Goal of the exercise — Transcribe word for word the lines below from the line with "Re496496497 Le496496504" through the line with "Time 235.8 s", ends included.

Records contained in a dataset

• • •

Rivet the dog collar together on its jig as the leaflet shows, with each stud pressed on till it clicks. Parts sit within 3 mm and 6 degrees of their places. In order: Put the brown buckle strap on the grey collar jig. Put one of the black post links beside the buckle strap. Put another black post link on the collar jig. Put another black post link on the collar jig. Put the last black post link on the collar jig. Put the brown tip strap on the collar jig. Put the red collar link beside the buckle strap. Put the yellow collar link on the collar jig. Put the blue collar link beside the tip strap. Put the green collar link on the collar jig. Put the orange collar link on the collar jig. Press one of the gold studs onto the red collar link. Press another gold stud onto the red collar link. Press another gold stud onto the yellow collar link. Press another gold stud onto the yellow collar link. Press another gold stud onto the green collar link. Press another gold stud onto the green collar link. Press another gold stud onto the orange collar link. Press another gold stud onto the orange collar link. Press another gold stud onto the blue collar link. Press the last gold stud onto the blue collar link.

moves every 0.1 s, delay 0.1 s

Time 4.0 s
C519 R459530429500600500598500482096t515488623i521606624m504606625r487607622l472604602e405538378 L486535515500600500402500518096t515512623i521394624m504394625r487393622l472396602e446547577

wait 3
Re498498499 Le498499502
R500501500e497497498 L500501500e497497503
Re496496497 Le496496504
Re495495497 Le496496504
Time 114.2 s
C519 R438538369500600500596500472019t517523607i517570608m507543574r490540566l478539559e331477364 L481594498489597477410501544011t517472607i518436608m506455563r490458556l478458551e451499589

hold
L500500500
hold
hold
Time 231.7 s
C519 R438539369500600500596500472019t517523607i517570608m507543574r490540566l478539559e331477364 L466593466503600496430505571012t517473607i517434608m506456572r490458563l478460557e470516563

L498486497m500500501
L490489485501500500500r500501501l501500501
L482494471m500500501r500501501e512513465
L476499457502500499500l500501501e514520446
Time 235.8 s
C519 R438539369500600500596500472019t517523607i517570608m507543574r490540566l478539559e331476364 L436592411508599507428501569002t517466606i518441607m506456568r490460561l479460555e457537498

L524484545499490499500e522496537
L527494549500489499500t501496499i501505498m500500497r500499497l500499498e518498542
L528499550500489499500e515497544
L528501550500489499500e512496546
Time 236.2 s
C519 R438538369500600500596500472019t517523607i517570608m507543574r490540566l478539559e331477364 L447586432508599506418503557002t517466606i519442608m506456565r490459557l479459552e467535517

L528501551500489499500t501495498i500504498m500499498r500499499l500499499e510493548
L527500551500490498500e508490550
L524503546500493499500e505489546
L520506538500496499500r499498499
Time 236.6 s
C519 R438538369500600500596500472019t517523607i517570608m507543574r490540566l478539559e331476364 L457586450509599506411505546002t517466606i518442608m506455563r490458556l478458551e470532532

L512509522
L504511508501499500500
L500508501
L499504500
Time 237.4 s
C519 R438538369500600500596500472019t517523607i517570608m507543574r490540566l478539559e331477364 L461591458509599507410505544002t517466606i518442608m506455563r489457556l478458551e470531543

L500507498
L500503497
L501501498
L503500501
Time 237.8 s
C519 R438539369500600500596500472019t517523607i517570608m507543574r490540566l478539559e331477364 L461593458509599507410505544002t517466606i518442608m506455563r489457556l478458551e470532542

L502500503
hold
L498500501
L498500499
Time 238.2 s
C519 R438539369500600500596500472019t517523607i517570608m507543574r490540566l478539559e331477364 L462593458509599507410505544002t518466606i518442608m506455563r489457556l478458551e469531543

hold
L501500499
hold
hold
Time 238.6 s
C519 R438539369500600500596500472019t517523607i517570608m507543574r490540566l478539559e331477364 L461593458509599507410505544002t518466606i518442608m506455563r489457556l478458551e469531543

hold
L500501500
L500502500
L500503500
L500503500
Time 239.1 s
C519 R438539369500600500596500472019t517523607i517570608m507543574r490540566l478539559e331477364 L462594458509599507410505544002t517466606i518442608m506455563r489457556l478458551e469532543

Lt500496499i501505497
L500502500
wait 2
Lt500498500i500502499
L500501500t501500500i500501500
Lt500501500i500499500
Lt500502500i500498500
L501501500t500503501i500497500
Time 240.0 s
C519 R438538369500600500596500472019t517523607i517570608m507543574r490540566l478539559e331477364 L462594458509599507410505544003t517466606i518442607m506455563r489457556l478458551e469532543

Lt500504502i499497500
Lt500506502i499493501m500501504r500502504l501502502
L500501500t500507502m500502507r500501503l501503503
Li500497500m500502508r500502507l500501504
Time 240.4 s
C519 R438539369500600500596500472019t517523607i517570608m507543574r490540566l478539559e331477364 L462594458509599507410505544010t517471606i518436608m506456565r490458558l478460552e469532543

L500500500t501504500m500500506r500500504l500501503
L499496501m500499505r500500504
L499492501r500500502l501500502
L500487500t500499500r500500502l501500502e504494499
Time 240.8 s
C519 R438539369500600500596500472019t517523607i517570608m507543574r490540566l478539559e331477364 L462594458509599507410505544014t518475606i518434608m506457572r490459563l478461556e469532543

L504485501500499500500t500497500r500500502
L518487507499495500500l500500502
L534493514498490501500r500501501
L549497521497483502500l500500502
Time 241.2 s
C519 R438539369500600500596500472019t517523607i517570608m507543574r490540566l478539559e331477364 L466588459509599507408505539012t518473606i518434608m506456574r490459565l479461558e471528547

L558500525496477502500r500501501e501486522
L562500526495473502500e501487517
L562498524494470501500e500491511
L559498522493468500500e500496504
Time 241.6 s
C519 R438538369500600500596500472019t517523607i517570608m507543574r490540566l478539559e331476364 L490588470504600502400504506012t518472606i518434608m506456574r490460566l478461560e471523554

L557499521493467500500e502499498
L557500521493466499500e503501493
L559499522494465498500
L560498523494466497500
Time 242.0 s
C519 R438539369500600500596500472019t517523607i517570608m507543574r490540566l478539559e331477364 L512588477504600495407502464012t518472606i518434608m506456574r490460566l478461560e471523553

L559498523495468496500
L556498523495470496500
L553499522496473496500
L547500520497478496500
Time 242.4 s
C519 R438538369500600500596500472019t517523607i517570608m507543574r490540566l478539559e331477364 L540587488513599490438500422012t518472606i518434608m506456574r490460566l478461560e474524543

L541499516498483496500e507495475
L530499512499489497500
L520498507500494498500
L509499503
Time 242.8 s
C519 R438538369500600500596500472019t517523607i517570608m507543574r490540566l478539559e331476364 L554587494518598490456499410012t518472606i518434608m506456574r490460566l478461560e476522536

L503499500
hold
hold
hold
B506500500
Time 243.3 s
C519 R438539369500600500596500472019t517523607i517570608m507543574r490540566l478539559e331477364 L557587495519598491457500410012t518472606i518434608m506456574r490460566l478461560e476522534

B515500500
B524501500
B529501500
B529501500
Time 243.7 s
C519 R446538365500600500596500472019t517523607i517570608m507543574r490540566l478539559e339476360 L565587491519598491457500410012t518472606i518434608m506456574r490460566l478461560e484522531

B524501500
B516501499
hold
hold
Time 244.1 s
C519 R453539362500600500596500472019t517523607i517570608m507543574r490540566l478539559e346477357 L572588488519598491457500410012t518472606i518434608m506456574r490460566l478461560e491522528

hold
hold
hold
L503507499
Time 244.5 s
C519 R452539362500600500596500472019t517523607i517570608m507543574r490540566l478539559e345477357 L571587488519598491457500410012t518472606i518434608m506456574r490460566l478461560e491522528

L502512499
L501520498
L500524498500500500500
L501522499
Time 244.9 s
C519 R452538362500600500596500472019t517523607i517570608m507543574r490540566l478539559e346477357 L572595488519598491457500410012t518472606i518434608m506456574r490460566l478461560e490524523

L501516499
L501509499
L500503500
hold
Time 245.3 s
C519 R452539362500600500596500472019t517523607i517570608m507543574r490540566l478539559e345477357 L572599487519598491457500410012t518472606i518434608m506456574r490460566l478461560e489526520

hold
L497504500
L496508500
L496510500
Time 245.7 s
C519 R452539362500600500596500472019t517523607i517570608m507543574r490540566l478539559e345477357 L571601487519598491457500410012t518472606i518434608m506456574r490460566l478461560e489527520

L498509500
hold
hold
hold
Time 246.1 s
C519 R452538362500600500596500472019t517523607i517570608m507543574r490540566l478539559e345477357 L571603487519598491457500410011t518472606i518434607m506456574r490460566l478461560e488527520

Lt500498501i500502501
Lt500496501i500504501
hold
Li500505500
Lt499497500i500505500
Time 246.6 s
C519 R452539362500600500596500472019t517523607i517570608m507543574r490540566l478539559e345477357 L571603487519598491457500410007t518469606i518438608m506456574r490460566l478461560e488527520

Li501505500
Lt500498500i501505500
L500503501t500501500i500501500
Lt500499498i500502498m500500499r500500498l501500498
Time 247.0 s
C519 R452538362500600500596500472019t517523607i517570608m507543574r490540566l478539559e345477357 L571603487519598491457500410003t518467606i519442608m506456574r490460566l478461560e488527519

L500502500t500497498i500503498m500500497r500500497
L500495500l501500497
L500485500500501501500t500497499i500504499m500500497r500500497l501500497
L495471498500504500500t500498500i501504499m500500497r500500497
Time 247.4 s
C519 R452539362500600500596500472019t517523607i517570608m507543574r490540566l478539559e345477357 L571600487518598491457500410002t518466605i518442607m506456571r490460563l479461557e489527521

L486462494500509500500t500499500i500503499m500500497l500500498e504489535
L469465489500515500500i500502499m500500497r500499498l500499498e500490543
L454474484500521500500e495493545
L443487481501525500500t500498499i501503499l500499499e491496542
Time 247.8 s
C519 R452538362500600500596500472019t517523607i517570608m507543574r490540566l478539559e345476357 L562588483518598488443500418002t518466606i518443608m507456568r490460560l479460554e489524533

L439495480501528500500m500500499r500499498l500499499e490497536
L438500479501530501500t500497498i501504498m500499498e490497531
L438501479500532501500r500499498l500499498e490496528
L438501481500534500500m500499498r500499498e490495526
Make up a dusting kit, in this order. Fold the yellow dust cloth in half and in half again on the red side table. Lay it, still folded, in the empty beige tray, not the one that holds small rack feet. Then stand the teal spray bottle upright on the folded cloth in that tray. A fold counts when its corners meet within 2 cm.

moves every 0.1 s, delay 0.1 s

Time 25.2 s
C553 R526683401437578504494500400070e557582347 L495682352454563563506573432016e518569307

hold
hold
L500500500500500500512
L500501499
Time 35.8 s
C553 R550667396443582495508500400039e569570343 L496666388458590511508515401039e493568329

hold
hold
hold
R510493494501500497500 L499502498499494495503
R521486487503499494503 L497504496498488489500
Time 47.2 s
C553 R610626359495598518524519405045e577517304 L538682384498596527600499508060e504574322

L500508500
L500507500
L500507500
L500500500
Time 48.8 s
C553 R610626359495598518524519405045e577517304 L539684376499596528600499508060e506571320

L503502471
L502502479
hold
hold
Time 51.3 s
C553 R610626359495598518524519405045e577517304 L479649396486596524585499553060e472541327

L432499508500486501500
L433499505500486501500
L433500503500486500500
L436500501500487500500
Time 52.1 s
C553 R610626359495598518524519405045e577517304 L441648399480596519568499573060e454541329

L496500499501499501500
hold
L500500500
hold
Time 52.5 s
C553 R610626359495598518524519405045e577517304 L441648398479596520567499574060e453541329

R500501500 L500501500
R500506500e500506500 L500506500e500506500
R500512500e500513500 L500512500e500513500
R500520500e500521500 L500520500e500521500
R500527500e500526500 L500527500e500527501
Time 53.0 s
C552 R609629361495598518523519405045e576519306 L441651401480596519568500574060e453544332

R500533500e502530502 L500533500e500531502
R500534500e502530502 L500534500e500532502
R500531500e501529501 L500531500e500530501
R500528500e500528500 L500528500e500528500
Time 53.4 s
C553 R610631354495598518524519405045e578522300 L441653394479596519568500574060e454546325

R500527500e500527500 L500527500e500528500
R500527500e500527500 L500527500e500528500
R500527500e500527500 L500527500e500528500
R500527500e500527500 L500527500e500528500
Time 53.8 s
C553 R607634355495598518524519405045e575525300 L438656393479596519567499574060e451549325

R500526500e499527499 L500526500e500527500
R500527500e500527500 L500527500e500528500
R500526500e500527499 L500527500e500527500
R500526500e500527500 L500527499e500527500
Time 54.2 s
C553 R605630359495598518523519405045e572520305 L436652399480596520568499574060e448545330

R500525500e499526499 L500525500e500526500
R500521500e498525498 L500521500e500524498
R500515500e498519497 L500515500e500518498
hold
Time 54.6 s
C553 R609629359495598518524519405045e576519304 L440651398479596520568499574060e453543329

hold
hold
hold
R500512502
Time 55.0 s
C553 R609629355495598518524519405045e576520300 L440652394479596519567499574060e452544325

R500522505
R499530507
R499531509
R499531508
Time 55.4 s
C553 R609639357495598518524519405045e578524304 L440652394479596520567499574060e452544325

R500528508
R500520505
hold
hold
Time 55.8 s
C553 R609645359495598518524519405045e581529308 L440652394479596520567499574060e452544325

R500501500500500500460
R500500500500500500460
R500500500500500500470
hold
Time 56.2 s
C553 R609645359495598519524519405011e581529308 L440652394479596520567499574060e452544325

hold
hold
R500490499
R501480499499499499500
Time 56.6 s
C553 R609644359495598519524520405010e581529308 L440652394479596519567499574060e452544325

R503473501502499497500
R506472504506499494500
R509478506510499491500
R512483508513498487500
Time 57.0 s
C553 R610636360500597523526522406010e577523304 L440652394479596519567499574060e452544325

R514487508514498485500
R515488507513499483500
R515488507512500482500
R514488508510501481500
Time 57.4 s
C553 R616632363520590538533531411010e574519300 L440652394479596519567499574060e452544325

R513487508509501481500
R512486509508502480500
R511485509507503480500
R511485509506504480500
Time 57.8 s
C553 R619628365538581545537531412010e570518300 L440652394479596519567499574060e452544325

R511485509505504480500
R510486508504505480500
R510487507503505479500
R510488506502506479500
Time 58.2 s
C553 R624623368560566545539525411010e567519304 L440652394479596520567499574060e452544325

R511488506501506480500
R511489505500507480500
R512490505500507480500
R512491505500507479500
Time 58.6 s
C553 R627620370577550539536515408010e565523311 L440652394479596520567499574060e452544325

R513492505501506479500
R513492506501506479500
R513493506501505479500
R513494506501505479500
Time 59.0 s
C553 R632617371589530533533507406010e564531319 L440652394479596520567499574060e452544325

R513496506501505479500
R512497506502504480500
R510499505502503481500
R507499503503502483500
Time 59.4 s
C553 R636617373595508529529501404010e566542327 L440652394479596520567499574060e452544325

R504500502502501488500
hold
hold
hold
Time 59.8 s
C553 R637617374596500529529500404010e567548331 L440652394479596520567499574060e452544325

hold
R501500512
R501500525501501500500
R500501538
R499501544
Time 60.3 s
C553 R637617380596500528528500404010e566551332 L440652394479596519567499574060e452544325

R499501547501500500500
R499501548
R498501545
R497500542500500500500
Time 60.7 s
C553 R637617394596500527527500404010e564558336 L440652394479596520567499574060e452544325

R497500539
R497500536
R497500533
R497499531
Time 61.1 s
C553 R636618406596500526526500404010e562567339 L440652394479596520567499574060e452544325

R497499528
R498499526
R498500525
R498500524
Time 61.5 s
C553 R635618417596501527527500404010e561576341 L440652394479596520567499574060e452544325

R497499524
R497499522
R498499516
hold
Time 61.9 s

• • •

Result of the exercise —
Re496496497 Le496496504
Re495495497 Le496496504
Time 114.2 s
C519 R438538369500600500596500472019t517523607i517570608m507543574r490540566l478539559e331477364 L481594498489597477410501544011t517472607i518436608m506455563r490458556l478458551e451499589

hold
L500500500
hold
hold
Time 231.7 s
C519 R438539369500600500596500472019t517523607i517570608m507543574r490540566l478539559e331477364 L466593466503600496430505571012t517473607i517434608m506456572r490458563l478460557e470516563

L498486497m500500501
L490489485501500500500r500501501l501500501
L482494471m500500501r500501501e512513465
L476499457502500499500l500501501e514520446
Time 235.8 s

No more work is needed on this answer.